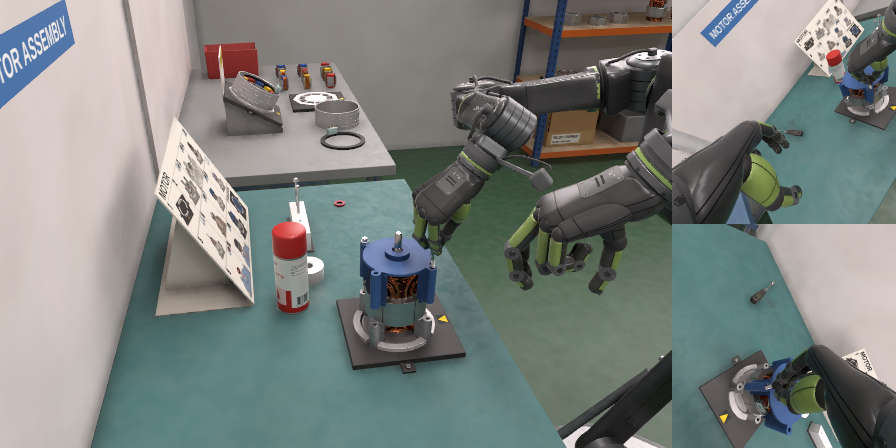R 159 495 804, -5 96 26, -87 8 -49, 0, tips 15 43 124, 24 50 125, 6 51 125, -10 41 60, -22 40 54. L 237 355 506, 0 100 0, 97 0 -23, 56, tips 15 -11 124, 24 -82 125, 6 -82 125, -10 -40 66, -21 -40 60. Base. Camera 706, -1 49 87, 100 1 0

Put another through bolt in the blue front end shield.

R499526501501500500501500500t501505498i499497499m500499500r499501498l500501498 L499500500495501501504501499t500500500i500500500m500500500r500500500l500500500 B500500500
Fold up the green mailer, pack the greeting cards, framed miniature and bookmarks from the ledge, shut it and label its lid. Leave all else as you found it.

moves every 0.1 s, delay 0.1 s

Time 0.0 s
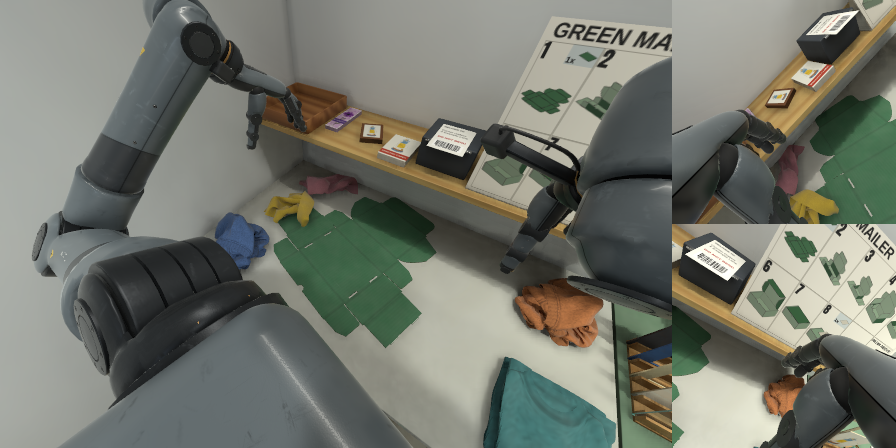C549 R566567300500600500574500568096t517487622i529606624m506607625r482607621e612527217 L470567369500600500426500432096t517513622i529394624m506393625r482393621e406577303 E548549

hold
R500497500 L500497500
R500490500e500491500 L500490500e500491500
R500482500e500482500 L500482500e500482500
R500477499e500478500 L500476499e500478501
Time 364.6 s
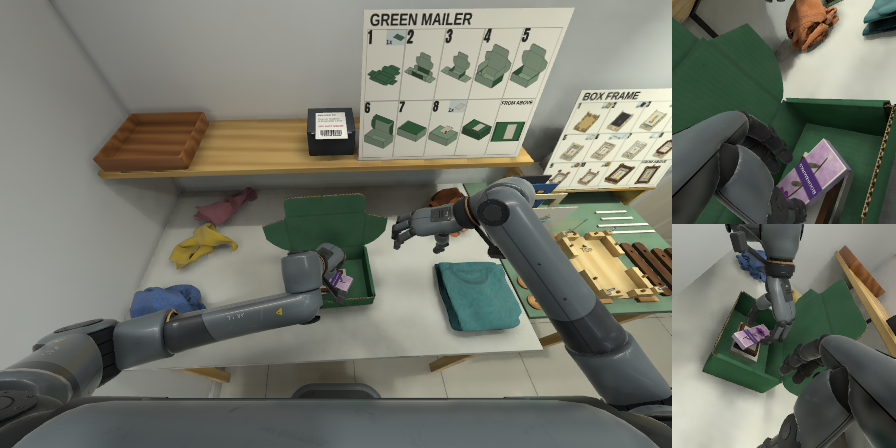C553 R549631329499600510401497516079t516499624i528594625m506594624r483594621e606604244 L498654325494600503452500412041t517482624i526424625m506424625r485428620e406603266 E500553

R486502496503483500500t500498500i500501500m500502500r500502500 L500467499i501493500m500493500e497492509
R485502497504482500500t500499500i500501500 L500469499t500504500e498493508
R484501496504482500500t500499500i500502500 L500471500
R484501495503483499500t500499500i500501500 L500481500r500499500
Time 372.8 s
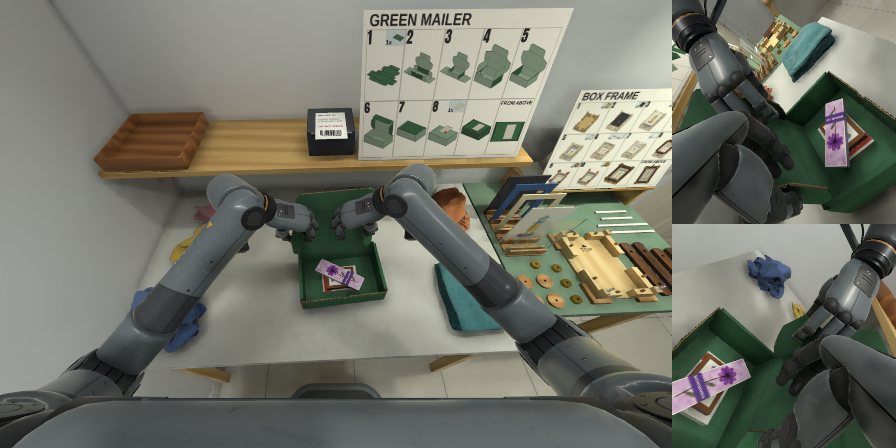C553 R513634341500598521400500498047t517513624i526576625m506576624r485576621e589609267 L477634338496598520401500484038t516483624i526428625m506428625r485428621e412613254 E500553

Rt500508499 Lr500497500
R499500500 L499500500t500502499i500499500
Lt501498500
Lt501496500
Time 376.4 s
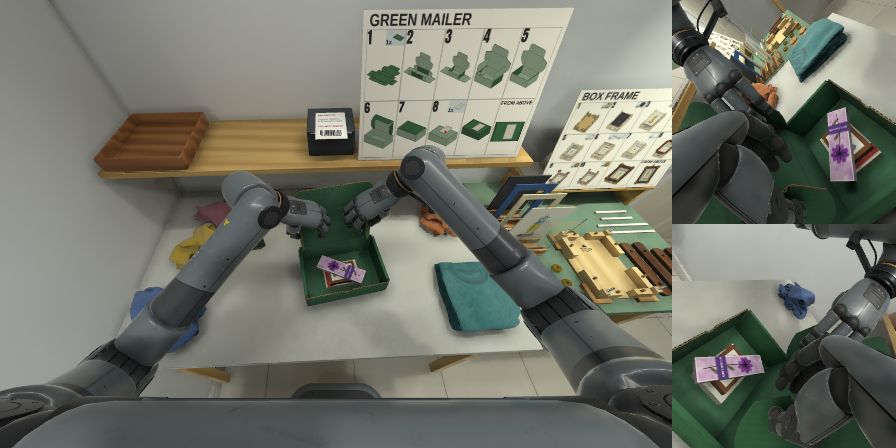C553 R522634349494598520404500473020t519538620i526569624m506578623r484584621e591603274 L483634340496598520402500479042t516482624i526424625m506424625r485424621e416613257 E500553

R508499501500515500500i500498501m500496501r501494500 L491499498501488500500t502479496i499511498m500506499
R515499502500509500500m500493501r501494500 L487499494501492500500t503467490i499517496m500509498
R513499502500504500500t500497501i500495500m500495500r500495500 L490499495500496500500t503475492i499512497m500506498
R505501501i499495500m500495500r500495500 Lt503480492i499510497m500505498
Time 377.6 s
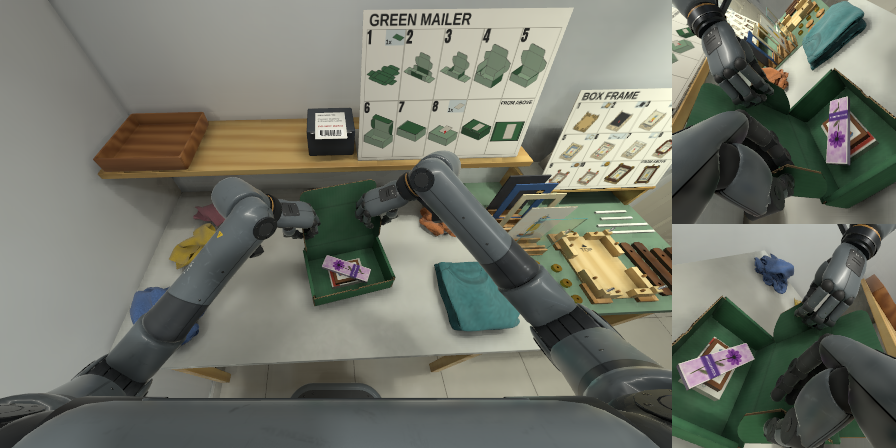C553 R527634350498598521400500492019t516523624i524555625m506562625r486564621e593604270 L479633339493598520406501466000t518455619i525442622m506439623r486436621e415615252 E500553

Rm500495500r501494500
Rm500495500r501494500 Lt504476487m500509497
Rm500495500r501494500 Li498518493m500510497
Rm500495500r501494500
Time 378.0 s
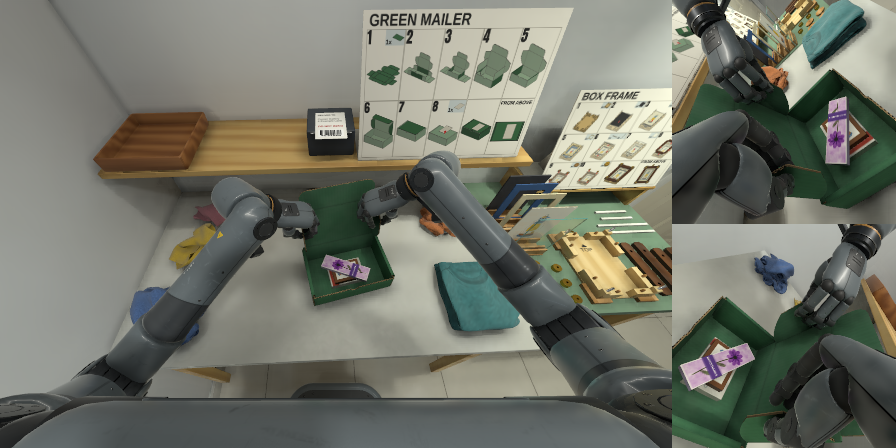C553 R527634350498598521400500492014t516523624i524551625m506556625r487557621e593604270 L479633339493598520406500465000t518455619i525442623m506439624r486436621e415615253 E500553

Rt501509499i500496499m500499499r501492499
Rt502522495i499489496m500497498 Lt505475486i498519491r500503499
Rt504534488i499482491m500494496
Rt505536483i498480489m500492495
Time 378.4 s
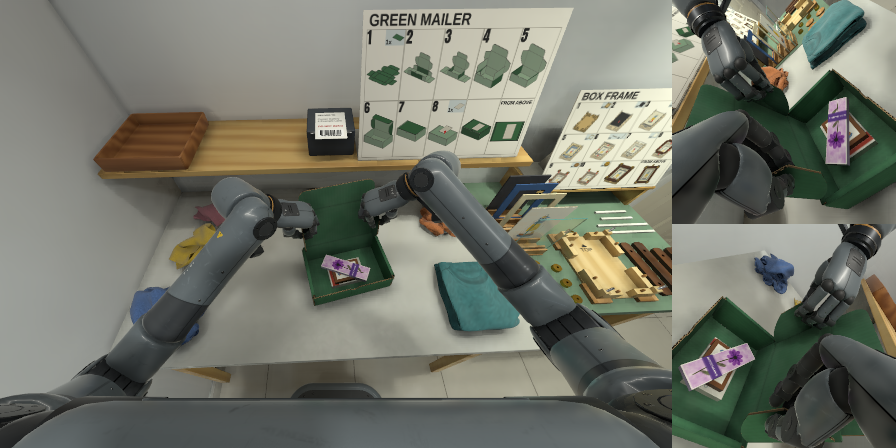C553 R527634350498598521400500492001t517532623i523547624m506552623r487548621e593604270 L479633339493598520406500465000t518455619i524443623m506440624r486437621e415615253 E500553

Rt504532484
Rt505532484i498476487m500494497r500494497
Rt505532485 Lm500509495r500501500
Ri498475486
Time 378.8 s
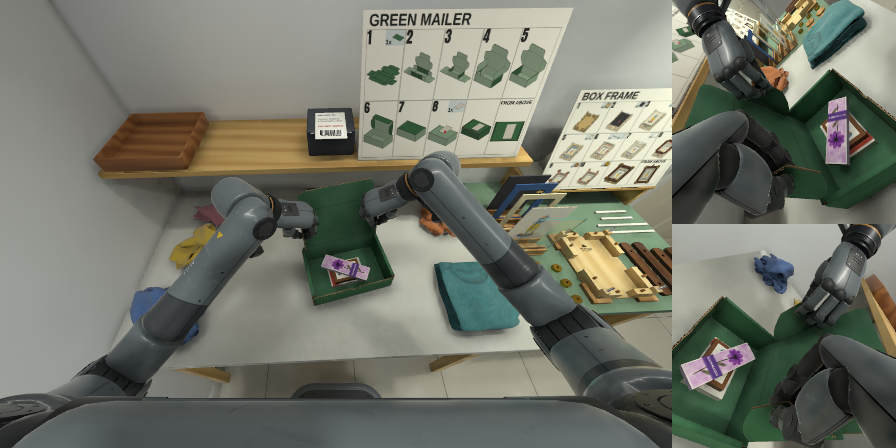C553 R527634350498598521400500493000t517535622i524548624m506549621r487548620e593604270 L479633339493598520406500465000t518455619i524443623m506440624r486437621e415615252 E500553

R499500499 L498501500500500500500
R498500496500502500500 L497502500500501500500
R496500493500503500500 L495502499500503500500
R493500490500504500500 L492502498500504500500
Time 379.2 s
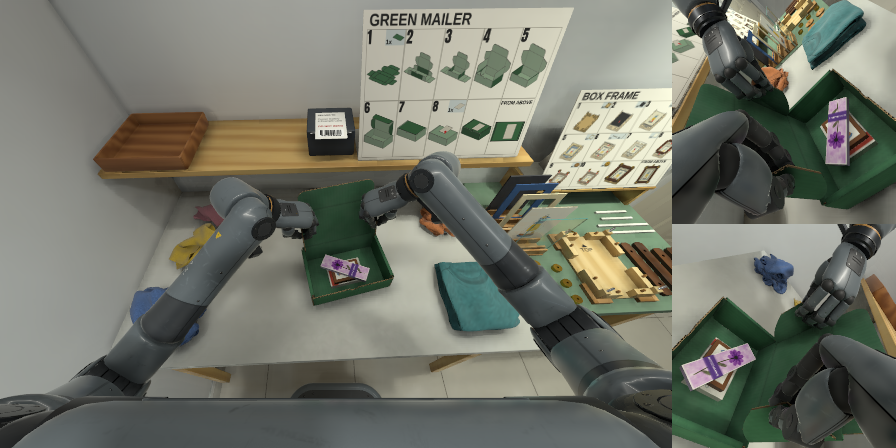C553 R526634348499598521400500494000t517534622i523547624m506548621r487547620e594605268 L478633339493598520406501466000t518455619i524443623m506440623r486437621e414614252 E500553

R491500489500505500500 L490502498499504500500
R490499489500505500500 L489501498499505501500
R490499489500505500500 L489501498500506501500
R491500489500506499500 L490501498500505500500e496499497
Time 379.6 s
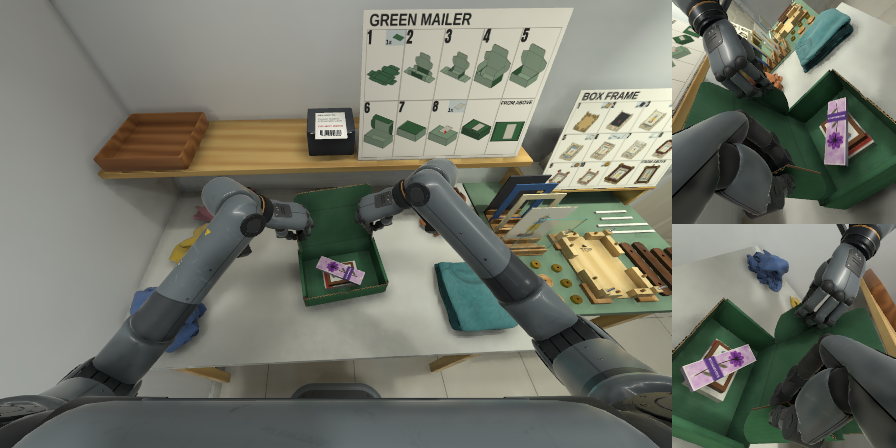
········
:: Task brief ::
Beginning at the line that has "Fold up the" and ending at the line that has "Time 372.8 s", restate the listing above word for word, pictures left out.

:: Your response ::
Fold up the green mailer, pack the greeting cards, framed miniature and bookmarks from the ledge, shut it and label its lid. Leave all else as you found it.

moves every 0.1 s, delay 0.1 s

Time 0.0 s
C549 R566567300500600500574500568096t517487622i529606624m506607625r482607621e612527217 L470567369500600500426500432096t517513622i529394624m506393625r482393621e406577303 E548549

hold
R500497500 L500497500
R500490500e500491500 L500490500e500491500
R500482500e500482500 L500482500e500482500
R500477499e500478500 L500476499e500478501
Time 364.6 s
C553 R549631329499600510401497516079t516499624i528594625m506594624r483594621e606604244 L498654325494600503452500412041t517482624i526424625m506424625r485428620e406603266 E500553

R486502496503483500500t500498500i500501500m500502500r500502500 L500467499i501493500m500493500e497492509
R485502497504482500500t500499500i500501500 L500469499t500504500e498493508
R484501496504482500500t500499500i500502500 L500471500
R484501495503483499500t500499500i500501500 L500481500r500499500
Time 372.8 s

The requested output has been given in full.